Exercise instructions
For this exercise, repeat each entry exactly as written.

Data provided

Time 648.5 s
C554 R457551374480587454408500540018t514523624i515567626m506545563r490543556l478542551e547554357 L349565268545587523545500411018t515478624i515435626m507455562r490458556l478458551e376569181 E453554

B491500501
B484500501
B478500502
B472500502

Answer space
Time 648.5 s
C554 R457551374480587454408500540018t514523624i515567626m506545563r490543556l478542551e547554357 L349565268545587523545500411018t515478624i515435626m507455562r490458556l478458551e376569181 E453554

B491500501
B484500501
B478500502
B472500502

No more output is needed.